SWIFT is developing projects around blockchain for payments transactions, as are many of the banks, with R3 being the lead player in such activities. R3, backed by 42 of the world’s largest banks, has already started experiments with Microsoft’s Azure-based Blockchain-as-a-Service to develop Ethereum as a bank-to-bank global transaction system. It’s an experiment today, but tomorrow … this is going to be a critical development area, and it’s not just for global bank-to-bank transfers but any exchange of value over the internet peer-to-peer. In fact, the emerging value exchange models between players in Africa is highly likely to result in digital currencies being created that avoid the high exchange costs of Western Union or other remittance players. However, there is one factor that begs the question: is blockchain really suitable for payments? Scalability. The bitcoin blockchain processes transactions within ten minutes if you’re lucky, and in an hour or more if you’re not. Each transaction, when you load mining costs into the system, costs about $6 and this will increase once all bitcoins have been mined, as a fee-based system will be required to run the blockchain. I have yet to see anyone convincingly skirt around the scale and cost factors of blockchain in payments, which means that we don’t yet have a faster and cheaper system than what we already have today in the form of STEP2, SWIFT and ACH systems. We might tomorrow, but there’s still a fair crack of technical work and experimentation to be made before I’m convinced that we can process trillions of transactions a second on a blockchain protocol.

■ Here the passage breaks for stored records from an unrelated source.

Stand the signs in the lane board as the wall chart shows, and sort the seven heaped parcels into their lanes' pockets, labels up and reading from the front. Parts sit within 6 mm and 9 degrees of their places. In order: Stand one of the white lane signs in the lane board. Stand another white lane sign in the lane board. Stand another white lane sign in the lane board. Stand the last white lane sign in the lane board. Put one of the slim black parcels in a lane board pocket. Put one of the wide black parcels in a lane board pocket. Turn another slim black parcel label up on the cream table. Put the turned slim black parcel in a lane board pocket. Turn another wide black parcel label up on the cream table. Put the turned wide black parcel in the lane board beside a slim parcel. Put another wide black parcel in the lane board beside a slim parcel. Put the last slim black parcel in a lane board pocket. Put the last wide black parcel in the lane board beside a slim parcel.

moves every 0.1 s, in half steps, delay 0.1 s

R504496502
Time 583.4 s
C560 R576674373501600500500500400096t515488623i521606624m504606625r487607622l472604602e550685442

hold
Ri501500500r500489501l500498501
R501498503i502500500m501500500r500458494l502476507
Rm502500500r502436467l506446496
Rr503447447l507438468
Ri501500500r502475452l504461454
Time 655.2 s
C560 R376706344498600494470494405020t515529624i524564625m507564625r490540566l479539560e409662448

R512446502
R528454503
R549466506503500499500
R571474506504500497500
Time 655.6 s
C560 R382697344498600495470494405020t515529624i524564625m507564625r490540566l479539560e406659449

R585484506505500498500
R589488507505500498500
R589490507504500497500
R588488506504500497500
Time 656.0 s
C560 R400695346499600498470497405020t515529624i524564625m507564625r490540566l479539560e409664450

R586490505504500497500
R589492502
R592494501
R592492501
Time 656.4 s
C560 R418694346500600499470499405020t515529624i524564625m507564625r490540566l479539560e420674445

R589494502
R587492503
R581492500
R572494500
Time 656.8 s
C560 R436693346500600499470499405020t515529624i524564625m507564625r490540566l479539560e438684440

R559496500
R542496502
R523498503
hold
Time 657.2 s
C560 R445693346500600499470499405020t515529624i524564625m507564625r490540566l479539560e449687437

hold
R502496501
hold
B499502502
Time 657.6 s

Having said that, we do need some form of technology as a by-product of blockchain to enable us to do trillions of transactions a second for near-free as the Internet of Things (IoT) is coming. You cannot have IoT without IoV (the Internet of Value); and IoV needs MoIP (Money over Internet Protocol) to operate. So there will be a payments structure developed for MoIP as a foundation for IoT, and that MoIP system will enable machine-to-machine commerce. Then this might be the way in which blockchain feeds into scalability of payment transactions. If Digital Identities are recorded on blockchain protocol, then my things can have authorisation to transact on my behalf. In other words, I have an identity recorded on a shared ledger, and then can add devices to my identity. Over time, I add smart objects too, from my shoes to my fridge to my car to my heating to my spectacles to my anything. This is where the most likely breakthrough will come before payments, as companies such as Shocard and Onename are developing ideas in this space fast.
So there you have the big five developments in blockchain use cases in finance today:
- Smart Contracts
- Smart Assets
- Clearing and Settlement
- Digital Identity
There are others but, for now, focus your thinking on these as they’re going to give you the short-term gains and long-term benefits.